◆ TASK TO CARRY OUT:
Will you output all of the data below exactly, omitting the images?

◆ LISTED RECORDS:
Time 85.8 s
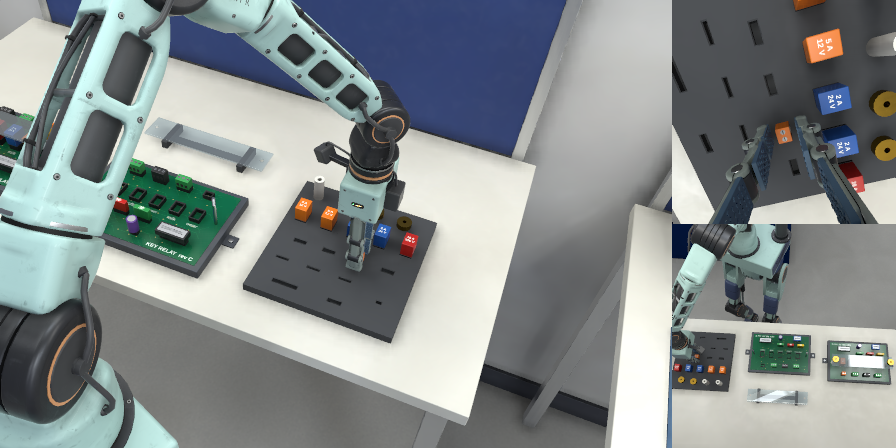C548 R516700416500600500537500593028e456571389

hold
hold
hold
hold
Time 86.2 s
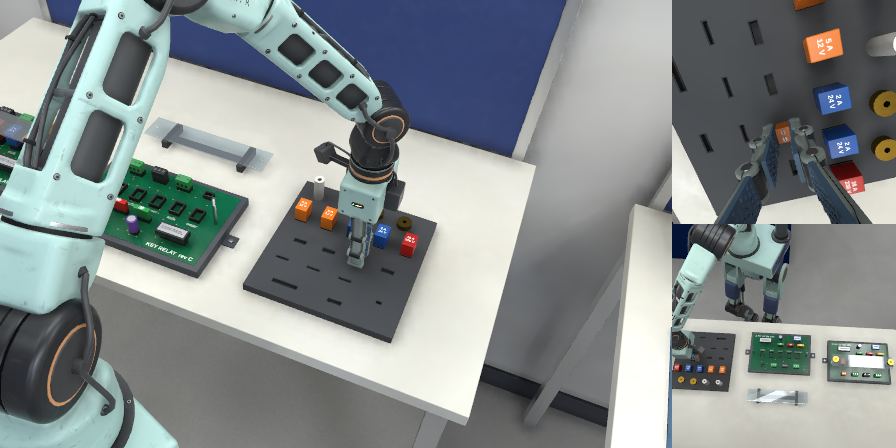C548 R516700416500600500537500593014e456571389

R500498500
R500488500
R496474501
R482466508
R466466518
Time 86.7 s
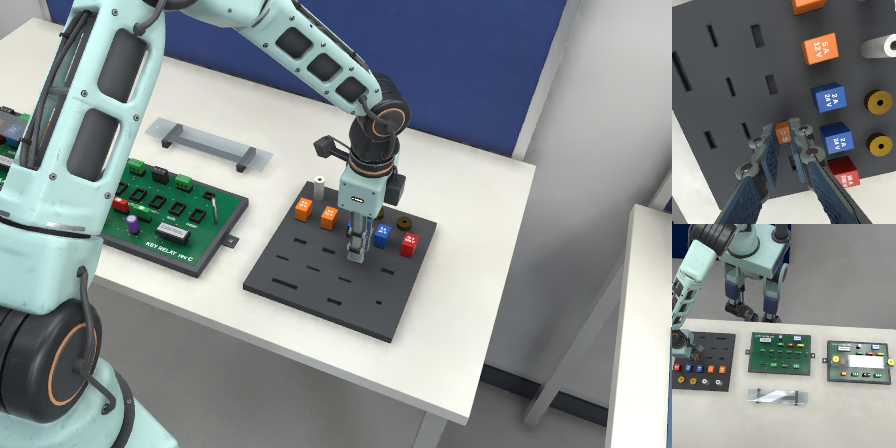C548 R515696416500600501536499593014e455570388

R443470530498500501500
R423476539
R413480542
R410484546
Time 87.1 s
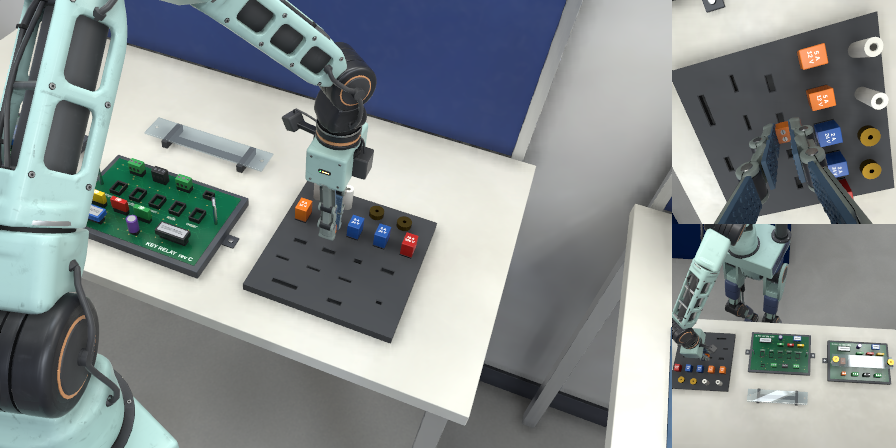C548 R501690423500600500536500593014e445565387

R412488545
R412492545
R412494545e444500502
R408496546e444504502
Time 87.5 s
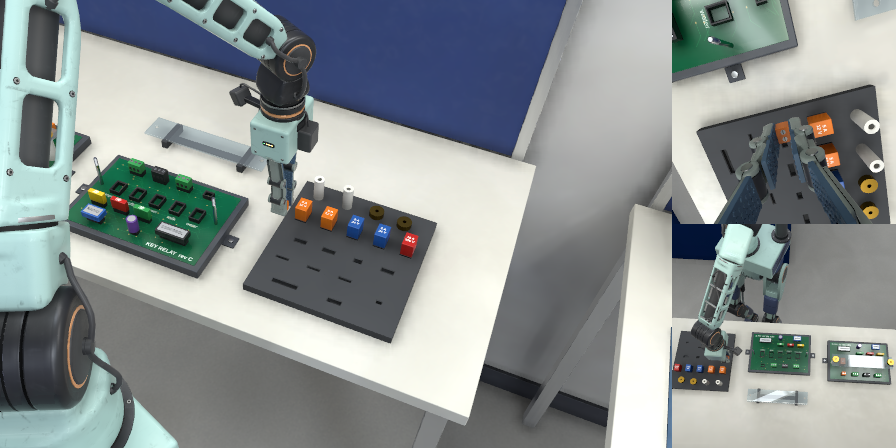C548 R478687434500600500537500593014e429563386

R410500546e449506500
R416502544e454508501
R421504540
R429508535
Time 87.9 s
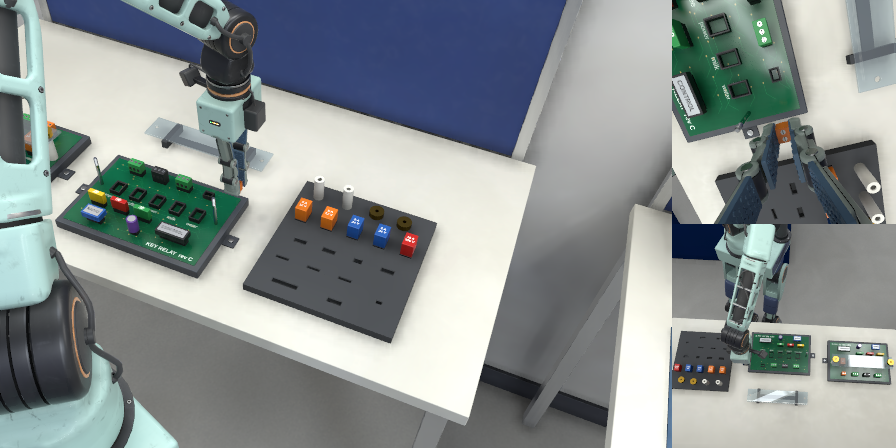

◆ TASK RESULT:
Time 85.8 s
C548 R516700416500600500537500593028e456571389

hold
hold
hold
hold
Time 86.2 s
C548 R516700416500600500537500593014e456571389

R500498500
R500488500
R496474501
R482466508
R466466518
Time 86.7 s
C548 R515696416500600501536499593014e455570388

R443470530498500501500
R423476539
R413480542
R410484546
Time 87.1 s
C548 R501690423500600500536500593014e445565387

R412488545
R412492545
R412494545e444500502
R408496546e444504502
Time 87.5 s
C548 R478687434500600500537500593014e429563386

R410500546e449506500
R416502544e454508501
R421504540
R429508535
Time 87.9 s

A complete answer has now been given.